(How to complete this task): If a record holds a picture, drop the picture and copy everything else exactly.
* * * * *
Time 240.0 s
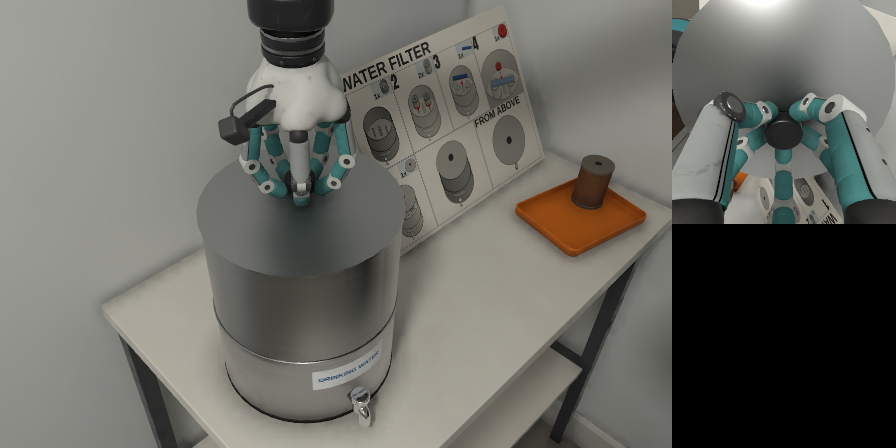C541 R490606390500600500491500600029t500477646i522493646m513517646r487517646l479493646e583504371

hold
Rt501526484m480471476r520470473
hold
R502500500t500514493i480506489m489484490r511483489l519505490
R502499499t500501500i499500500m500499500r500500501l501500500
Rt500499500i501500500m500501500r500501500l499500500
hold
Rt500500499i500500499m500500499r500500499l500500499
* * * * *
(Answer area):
Time 240.0 s
C541 R490606390500600500491500600029t500477646i522493646m513517646r487517646l479493646e583504371

hold
Rt501526484m480471476r520470473
hold
R502500500t500514493i480506489m489484490r511483489l519505490
R502499499t500501500i499500500m500499500r500500501l501500500
Rt500499500i501500500m500501500r500501500l499500500
hold
Rt500500499i500500499m500500499r500500499l500500499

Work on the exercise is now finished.